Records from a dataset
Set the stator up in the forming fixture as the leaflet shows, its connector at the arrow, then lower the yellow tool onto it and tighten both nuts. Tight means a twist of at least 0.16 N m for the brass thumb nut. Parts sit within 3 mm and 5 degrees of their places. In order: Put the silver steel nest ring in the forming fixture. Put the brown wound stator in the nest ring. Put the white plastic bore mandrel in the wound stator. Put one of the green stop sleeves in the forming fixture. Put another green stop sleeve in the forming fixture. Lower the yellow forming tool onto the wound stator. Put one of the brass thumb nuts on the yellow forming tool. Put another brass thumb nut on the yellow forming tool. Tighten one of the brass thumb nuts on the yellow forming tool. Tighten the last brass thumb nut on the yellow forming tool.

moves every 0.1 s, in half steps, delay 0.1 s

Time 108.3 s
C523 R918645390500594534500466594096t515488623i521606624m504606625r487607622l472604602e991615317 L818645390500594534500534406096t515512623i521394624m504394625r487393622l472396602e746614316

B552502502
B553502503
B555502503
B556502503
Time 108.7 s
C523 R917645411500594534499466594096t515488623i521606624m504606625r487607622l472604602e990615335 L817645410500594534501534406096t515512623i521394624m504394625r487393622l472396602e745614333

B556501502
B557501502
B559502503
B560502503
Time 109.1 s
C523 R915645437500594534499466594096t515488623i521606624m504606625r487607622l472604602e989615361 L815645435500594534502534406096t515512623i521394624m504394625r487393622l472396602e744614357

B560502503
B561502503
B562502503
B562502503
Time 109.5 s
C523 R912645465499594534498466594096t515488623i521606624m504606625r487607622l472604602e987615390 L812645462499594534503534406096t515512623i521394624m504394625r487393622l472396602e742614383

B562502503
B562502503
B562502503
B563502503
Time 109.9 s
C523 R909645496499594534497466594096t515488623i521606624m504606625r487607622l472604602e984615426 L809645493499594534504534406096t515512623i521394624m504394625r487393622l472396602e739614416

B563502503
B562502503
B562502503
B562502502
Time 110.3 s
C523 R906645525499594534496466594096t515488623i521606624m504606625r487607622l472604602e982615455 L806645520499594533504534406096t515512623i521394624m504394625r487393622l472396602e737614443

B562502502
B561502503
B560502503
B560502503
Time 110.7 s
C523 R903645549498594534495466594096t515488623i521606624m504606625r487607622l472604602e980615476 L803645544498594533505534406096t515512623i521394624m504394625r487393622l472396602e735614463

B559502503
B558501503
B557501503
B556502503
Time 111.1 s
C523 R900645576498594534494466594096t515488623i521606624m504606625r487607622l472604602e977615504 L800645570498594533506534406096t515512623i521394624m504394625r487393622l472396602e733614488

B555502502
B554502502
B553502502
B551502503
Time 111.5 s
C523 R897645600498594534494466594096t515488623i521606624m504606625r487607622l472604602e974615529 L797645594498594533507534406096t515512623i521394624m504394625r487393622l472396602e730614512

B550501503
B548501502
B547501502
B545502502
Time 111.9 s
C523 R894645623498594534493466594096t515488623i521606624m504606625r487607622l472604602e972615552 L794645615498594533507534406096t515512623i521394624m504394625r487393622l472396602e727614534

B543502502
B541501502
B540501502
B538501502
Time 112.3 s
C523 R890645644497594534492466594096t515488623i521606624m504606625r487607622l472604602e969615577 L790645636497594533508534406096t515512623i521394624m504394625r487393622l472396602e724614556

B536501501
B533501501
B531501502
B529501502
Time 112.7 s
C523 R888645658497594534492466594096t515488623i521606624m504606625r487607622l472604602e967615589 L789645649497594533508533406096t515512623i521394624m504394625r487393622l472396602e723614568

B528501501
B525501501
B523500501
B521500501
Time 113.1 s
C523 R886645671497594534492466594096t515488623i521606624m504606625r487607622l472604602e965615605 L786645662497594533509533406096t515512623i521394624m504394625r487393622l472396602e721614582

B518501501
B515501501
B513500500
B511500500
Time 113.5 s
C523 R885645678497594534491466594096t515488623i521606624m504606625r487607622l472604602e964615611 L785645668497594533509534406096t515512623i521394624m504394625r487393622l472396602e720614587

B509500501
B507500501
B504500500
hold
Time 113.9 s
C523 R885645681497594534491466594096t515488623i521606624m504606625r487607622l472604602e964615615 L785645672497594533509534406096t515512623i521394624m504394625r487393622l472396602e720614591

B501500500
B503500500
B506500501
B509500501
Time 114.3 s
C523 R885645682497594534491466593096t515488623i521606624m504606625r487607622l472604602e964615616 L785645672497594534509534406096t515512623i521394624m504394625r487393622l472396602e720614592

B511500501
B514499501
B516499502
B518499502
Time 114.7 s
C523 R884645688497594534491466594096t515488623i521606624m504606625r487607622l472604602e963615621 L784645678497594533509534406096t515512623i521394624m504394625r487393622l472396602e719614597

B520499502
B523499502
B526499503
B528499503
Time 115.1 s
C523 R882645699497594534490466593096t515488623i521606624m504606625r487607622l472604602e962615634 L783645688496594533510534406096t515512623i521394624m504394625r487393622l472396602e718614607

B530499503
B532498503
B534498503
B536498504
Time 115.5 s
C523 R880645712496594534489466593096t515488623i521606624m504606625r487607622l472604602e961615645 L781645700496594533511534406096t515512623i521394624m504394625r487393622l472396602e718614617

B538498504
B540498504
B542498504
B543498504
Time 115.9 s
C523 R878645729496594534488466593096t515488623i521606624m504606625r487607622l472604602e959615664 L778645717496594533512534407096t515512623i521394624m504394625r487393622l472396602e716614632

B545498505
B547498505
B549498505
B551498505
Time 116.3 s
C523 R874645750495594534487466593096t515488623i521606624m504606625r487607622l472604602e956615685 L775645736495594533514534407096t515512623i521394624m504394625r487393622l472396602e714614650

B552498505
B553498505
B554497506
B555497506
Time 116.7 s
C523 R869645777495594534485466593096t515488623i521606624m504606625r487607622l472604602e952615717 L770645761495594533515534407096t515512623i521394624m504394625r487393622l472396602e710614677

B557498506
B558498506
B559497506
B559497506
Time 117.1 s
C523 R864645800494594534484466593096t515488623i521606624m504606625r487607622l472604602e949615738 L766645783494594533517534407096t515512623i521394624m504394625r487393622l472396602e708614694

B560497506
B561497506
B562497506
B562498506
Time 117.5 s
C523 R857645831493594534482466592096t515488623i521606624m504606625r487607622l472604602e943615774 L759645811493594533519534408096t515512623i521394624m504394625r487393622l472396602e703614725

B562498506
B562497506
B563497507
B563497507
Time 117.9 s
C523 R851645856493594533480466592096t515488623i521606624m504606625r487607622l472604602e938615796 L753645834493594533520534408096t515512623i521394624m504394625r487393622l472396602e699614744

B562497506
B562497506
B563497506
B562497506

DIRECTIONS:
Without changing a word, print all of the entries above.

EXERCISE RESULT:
Set the stator up in the forming fixture as the leaflet shows, its connector at the arrow, then lower the yellow tool onto it and tighten both nuts. Tight means a twist of at least 0.16 N m for the brass thumb nut. Parts sit within 3 mm and 5 degrees of their places. In order: Put the silver steel nest ring in the forming fixture. Put the brown wound stator in the nest ring. Put the white plastic bore mandrel in the wound stator. Put one of the green stop sleeves in the forming fixture. Put another green stop sleeve in the forming fixture. Lower the yellow forming tool onto the wound stator. Put one of the brass thumb nuts on the yellow forming tool. Put another brass thumb nut on the yellow forming tool. Tighten one of the brass thumb nuts on the yellow forming tool. Tighten the last brass thumb nut on the yellow forming tool.

moves every 0.1 s, in half steps, delay 0.1 s

Time 108.3 s
C523 R918645390500594534500466594096t515488623i521606624m504606625r487607622l472604602e991615317 L818645390500594534500534406096t515512623i521394624m504394625r487393622l472396602e746614316

B552502502
B553502503
B555502503
B556502503
Time 108.7 s
C523 R917645411500594534499466594096t515488623i521606624m504606625r487607622l472604602e990615335 L817645410500594534501534406096t515512623i521394624m504394625r487393622l472396602e745614333

B556501502
B557501502
B559502503
B560502503
Time 109.1 s
C523 R915645437500594534499466594096t515488623i521606624m504606625r487607622l472604602e989615361 L815645435500594534502534406096t515512623i521394624m504394625r487393622l472396602e744614357

B560502503
B561502503
B562502503
B562502503
Time 109.5 s
C523 R912645465499594534498466594096t515488623i521606624m504606625r487607622l472604602e987615390 L812645462499594534503534406096t515512623i521394624m504394625r487393622l472396602e742614383

B562502503
B562502503
B562502503
B563502503
Time 109.9 s
C523 R909645496499594534497466594096t515488623i521606624m504606625r487607622l472604602e984615426 L809645493499594534504534406096t515512623i521394624m504394625r487393622l472396602e739614416

B563502503
B562502503
B562502503
B562502502
Time 110.3 s
C523 R906645525499594534496466594096t515488623i521606624m504606625r487607622l472604602e982615455 L806645520499594533504534406096t515512623i521394624m504394625r487393622l472396602e737614443

B562502502
B561502503
B560502503
B560502503
Time 110.7 s
C523 R903645549498594534495466594096t515488623i521606624m504606625r487607622l472604602e980615476 L803645544498594533505534406096t515512623i521394624m504394625r487393622l472396602e735614463

B559502503
B558501503
B557501503
B556502503
Time 111.1 s
C523 R900645576498594534494466594096t515488623i521606624m504606625r487607622l472604602e977615504 L800645570498594533506534406096t515512623i521394624m504394625r487393622l472396602e733614488

B555502502
B554502502
B553502502
B551502503
Time 111.5 s
C523 R897645600498594534494466594096t515488623i521606624m504606625r487607622l472604602e974615529 L797645594498594533507534406096t515512623i521394624m504394625r487393622l472396602e730614512

B550501503
B548501502
B547501502
B545502502
Time 111.9 s
C523 R894645623498594534493466594096t515488623i521606624m504606625r487607622l472604602e972615552 L794645615498594533507534406096t515512623i521394624m504394625r487393622l472396602e727614534

B543502502
B541501502
B540501502
B538501502
Time 112.3 s
C523 R890645644497594534492466594096t515488623i521606624m504606625r487607622l472604602e969615577 L790645636497594533508534406096t515512623i521394624m504394625r487393622l472396602e724614556

B536501501
B533501501
B531501502
B529501502
Time 112.7 s
C523 R888645658497594534492466594096t515488623i521606624m504606625r487607622l472604602e967615589 L789645649497594533508533406096t515512623i521394624m504394625r487393622l472396602e723614568

B528501501
B525501501
B523500501
B521500501
Time 113.1 s
C523 R886645671497594534492466594096t515488623i521606624m504606625r487607622l472604602e965615605 L786645662497594533509533406096t515512623i521394624m504394625r487393622l472396602e721614582

B518501501
B515501501
B513500500
B511500500
Time 113.5 s
C523 R885645678497594534491466594096t515488623i521606624m504606625r487607622l472604602e964615611 L785645668497594533509534406096t515512623i521394624m504394625r487393622l472396602e720614587

B509500501
B507500501
B504500500
hold
Time 113.9 s
C523 R885645681497594534491466594096t515488623i521606624m504606625r487607622l472604602e964615615 L785645672497594533509534406096t515512623i521394624m504394625r487393622l472396602e720614591

B501500500
B503500500
B506500501
B509500501
Time 114.3 s
C523 R885645682497594534491466593096t515488623i521606624m504606625r487607622l472604602e964615616 L785645672497594534509534406096t515512623i521394624m504394625r487393622l472396602e720614592

B511500501
B514499501
B516499502
B518499502
Time 114.7 s
C523 R884645688497594534491466594096t515488623i521606624m504606625r487607622l472604602e963615621 L784645678497594533509534406096t515512623i521394624m504394625r487393622l472396602e719614597

B520499502
B523499502
B526499503
B528499503
Time 115.1 s
C523 R882645699497594534490466593096t515488623i521606624m504606625r487607622l472604602e962615634 L783645688496594533510534406096t515512623i521394624m504394625r487393622l472396602e718614607

B530499503
B532498503
B534498503
B536498504
Time 115.5 s
C523 R880645712496594534489466593096t515488623i521606624m504606625r487607622l472604602e961615645 L781645700496594533511534406096t515512623i521394624m504394625r487393622l472396602e718614617

B538498504
B540498504
B542498504
B543498504
Time 115.9 s
C523 R878645729496594534488466593096t515488623i521606624m504606625r487607622l472604602e959615664 L778645717496594533512534407096t515512623i521394624m504394625r487393622l472396602e716614632

B545498505
B547498505
B549498505
B551498505
Time 116.3 s
C523 R874645750495594534487466593096t515488623i521606624m504606625r487607622l472604602e956615685 L775645736495594533514534407096t515512623i521394624m504394625r487393622l472396602e714614650

B552498505
B553498505
B554497506
B555497506
Time 116.7 s
C523 R869645777495594534485466593096t515488623i521606624m504606625r487607622l472604602e952615717 L770645761495594533515534407096t515512623i521394624m504394625r487393622l472396602e710614677

B557498506
B558498506
B559497506
B559497506
Time 117.1 s
C523 R864645800494594534484466593096t515488623i521606624m504606625r487607622l472604602e949615738 L766645783494594533517534407096t515512623i521394624m504394625r487393622l472396602e708614694

B560497506
B561497506
B562497506
B562498506
Time 117.5 s
C523 R857645831493594534482466592096t515488623i521606624m504606625r487607622l472604602e943615774 L759645811493594533519534408096t515512623i521394624m504394625r487393622l472396602e703614725

B562498506
B562497506
B563497507
B563497507
Time 117.9 s
C523 R851645856493594533480466592096t515488623i521606624m504606625r487607622l472604602e938615796 L753645834493594533520534408096t515512623i521394624m504394625r487393622l472396602e699614744

B562497506
B562497506
B563497506
B562497506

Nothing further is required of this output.